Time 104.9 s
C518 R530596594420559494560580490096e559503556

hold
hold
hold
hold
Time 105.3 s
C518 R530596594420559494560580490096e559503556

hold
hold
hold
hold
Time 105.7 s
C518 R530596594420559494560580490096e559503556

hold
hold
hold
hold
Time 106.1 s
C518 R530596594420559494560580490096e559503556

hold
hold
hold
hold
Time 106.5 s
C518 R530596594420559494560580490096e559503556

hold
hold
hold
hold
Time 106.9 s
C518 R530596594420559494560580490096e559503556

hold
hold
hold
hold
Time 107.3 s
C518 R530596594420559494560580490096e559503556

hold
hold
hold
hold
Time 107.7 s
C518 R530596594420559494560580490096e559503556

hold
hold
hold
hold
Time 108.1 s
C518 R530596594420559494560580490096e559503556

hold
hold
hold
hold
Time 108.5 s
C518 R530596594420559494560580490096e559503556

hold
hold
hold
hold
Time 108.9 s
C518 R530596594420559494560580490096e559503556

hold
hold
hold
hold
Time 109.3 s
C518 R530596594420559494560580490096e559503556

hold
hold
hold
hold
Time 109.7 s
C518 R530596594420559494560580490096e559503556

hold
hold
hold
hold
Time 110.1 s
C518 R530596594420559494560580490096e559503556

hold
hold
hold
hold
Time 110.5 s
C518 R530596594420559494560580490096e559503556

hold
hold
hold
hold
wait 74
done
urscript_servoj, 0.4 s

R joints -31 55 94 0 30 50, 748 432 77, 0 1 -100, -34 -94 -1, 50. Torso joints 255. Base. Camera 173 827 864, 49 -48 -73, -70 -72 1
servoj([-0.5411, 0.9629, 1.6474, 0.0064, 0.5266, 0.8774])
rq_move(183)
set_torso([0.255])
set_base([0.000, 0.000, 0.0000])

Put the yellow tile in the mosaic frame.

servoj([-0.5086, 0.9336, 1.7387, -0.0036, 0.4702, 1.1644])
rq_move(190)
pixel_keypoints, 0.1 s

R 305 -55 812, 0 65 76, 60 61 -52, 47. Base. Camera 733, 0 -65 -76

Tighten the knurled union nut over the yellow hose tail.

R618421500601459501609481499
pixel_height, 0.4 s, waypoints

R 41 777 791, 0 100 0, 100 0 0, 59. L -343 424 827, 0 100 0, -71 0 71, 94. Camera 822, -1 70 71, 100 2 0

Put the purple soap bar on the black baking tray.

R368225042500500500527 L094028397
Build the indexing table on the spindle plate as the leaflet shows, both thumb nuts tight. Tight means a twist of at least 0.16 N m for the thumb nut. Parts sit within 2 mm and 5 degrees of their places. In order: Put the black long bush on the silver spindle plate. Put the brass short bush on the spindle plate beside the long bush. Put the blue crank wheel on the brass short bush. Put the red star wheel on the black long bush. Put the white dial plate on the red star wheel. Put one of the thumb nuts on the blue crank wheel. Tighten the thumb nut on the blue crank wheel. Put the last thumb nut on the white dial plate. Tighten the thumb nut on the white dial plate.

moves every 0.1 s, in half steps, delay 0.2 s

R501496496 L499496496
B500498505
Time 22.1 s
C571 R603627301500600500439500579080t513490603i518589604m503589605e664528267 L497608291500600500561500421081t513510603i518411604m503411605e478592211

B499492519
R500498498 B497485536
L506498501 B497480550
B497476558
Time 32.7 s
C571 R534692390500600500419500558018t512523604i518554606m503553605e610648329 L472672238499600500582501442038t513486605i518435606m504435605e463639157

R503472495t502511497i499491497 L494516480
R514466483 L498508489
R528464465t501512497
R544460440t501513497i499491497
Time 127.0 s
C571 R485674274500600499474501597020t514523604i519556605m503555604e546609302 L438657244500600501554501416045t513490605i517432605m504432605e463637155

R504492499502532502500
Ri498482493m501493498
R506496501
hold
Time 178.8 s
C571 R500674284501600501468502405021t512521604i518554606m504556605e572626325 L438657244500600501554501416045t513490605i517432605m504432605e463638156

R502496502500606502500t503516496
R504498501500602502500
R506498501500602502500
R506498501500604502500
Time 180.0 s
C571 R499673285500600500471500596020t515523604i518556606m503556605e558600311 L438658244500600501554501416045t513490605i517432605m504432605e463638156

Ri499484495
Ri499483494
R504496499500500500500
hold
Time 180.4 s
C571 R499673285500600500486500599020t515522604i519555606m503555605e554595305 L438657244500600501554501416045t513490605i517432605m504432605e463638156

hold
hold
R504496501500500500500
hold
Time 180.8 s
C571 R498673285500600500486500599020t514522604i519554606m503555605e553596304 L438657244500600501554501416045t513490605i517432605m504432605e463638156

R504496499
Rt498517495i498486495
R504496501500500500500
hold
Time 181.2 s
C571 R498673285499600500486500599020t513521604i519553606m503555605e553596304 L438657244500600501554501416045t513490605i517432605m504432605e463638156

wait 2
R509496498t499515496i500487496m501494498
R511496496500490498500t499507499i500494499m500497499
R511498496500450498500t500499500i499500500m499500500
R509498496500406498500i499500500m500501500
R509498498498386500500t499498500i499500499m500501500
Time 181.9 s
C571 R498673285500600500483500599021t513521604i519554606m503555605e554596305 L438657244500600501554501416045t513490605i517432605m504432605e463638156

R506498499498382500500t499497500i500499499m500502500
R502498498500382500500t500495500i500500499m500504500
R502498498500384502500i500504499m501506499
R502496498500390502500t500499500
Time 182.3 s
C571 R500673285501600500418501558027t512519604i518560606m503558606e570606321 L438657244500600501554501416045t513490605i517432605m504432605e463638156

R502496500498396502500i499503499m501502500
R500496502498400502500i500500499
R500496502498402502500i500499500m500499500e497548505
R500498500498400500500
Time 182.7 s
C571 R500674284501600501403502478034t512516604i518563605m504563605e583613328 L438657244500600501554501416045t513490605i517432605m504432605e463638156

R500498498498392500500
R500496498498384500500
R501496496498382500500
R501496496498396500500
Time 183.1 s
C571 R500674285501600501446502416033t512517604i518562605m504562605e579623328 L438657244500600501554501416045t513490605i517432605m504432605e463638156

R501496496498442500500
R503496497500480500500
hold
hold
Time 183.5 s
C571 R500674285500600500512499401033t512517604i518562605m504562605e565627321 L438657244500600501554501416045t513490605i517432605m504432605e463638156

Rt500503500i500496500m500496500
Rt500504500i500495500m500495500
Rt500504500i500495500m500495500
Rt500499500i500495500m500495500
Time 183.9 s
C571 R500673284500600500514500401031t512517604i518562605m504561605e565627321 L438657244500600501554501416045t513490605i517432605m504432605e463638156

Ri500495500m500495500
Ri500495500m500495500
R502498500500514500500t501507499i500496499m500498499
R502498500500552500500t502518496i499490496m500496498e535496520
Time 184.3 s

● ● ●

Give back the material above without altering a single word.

Time 104.9 s
C518 R530596594420559494560580490096e559503556

hold
hold
hold
hold
Time 105.3 s
C518 R530596594420559494560580490096e559503556

hold
hold
hold
hold
Time 105.7 s
C518 R530596594420559494560580490096e559503556

hold
hold
hold
hold
Time 106.1 s
C518 R530596594420559494560580490096e559503556

hold
hold
hold
hold
Time 106.5 s
C518 R530596594420559494560580490096e559503556

hold
hold
hold
hold
Time 106.9 s
C518 R530596594420559494560580490096e559503556

hold
hold
hold
hold
Time 107.3 s
C518 R530596594420559494560580490096e559503556

hold
hold
hold
hold
Time 107.7 s
C518 R530596594420559494560580490096e559503556

hold
hold
hold
hold
Time 108.1 s
C518 R530596594420559494560580490096e559503556

hold
hold
hold
hold
Time 108.5 s
C518 R530596594420559494560580490096e559503556

hold
hold
hold
hold
Time 108.9 s
C518 R530596594420559494560580490096e559503556

hold
hold
hold
hold
Time 109.3 s
C518 R530596594420559494560580490096e559503556

hold
hold
hold
hold
Time 109.7 s
C518 R530596594420559494560580490096e559503556

hold
hold
hold
hold
Time 110.1 s
C518 R530596594420559494560580490096e559503556

hold
hold
hold
hold
Time 110.5 s
C518 R530596594420559494560580490096e559503556

hold
hold
hold
hold
wait 74
done
urscript_servoj, 0.4 s

R joints -31 55 94 0 30 50, 748 432 77, 0 1 -100, -34 -94 -1, 50. Torso joints 255. Base. Camera 173 827 864, 49 -48 -73, -70 -72 1
servoj([-0.5411, 0.9629, 1.6474, 0.0064, 0.5266, 0.8774])
rq_move(183)
set_torso([0.255])
set_base([0.000, 0.000, 0.0000])

Put the yellow tile in the mosaic frame.

servoj([-0.5086, 0.9336, 1.7387, -0.0036, 0.4702, 1.1644])
rq_move(190)
pixel_keypoints, 0.1 s

R 305 -55 812, 0 65 76, 60 61 -52, 47. Base. Camera 733, 0 -65 -76

Tighten the knurled union nut over the yellow hose tail.

R618421500601459501609481499
pixel_height, 0.4 s, waypoints

R 41 777 791, 0 100 0, 100 0 0, 59. L -343 424 827, 0 100 0, -71 0 71, 94. Camera 822, -1 70 71, 100 2 0

Put the purple soap bar on the black baking tray.

R368225042500500500527 L094028397
Build the indexing table on the spindle plate as the leaflet shows, both thumb nuts tight. Tight means a twist of at least 0.16 N m for the thumb nut. Parts sit within 2 mm and 5 degrees of their places. In order: Put the black long bush on the silver spindle plate. Put the brass short bush on the spindle plate beside the long bush. Put the blue crank wheel on the brass short bush. Put the red star wheel on the black long bush. Put the white dial plate on the red star wheel. Put one of the thumb nuts on the blue crank wheel. Tighten the thumb nut on the blue crank wheel. Put the last thumb nut on the white dial plate. Tighten the thumb nut on the white dial plate.

moves every 0.1 s, in half steps, delay 0.2 s

R501496496 L499496496
B500498505
Time 22.1 s
C571 R603627301500600500439500579080t513490603i518589604m503589605e664528267 L497608291500600500561500421081t513510603i518411604m503411605e478592211

B499492519
R500498498 B497485536
L506498501 B497480550
B497476558
Time 32.7 s
C571 R534692390500600500419500558018t512523604i518554606m503553605e610648329 L472672238499600500582501442038t513486605i518435606m504435605e463639157

R503472495t502511497i499491497 L494516480
R514466483 L498508489
R528464465t501512497
R544460440t501513497i499491497
Time 127.0 s
C571 R485674274500600499474501597020t514523604i519556605m503555604e546609302 L438657244500600501554501416045t513490605i517432605m504432605e463637155

R504492499502532502500
Ri498482493m501493498
R506496501
hold
Time 178.8 s
C571 R500674284501600501468502405021t512521604i518554606m504556605e572626325 L438657244500600501554501416045t513490605i517432605m504432605e463638156

R502496502500606502500t503516496
R504498501500602502500
R506498501500602502500
R506498501500604502500
Time 180.0 s
C571 R499673285500600500471500596020t515523604i518556606m503556605e558600311 L438658244500600501554501416045t513490605i517432605m504432605e463638156

Ri499484495
Ri499483494
R504496499500500500500
hold
Time 180.4 s
C571 R499673285500600500486500599020t515522604i519555606m503555605e554595305 L438657244500600501554501416045t513490605i517432605m504432605e463638156

hold
hold
R504496501500500500500
hold
Time 180.8 s
C571 R498673285500600500486500599020t514522604i519554606m503555605e553596304 L438657244500600501554501416045t513490605i517432605m504432605e463638156

R504496499
Rt498517495i498486495
R504496501500500500500
hold
Time 181.2 s
C571 R498673285499600500486500599020t513521604i519553606m503555605e553596304 L438657244500600501554501416045t513490605i517432605m504432605e463638156

wait 2
R509496498t499515496i500487496m501494498
R511496496500490498500t499507499i500494499m500497499
R511498496500450498500t500499500i499500500m499500500
R509498496500406498500i499500500m500501500
R509498498498386500500t499498500i499500499m500501500
Time 181.9 s
C571 R498673285500600500483500599021t513521604i519554606m503555605e554596305 L438657244500600501554501416045t513490605i517432605m504432605e463638156

R506498499498382500500t499497500i500499499m500502500
R502498498500382500500t500495500i500500499m500504500
R502498498500384502500i500504499m501506499
R502496498500390502500t500499500
Time 182.3 s
C571 R500673285501600500418501558027t512519604i518560606m503558606e570606321 L438657244500600501554501416045t513490605i517432605m504432605e463638156

R502496500498396502500i499503499m501502500
R500496502498400502500i500500499
R500496502498402502500i500499500m500499500e497548505
R500498500498400500500
Time 182.7 s
C571 R500674284501600501403502478034t512516604i518563605m504563605e583613328 L438657244500600501554501416045t513490605i517432605m504432605e463638156

R500498498498392500500
R500496498498384500500
R501496496498382500500
R501496496498396500500
Time 183.1 s
C571 R500674285501600501446502416033t512517604i518562605m504562605e579623328 L438657244500600501554501416045t513490605i517432605m504432605e463638156

R501496496498442500500
R503496497500480500500
hold
hold
Time 183.5 s
C571 R500674285500600500512499401033t512517604i518562605m504562605e565627321 L438657244500600501554501416045t513490605i517432605m504432605e463638156

Rt500503500i500496500m500496500
Rt500504500i500495500m500495500
Rt500504500i500495500m500495500
Rt500499500i500495500m500495500
Time 183.9 s
C571 R500673284500600500514500401031t512517604i518562605m504561605e565627321 L438657244500600501554501416045t513490605i517432605m504432605e463638156

Ri500495500m500495500
Ri500495500m500495500
R502498500500514500500t501507499i500496499m500498499
R502498500500552500500t502518496i499490496m500496498e535496520
Time 184.3 s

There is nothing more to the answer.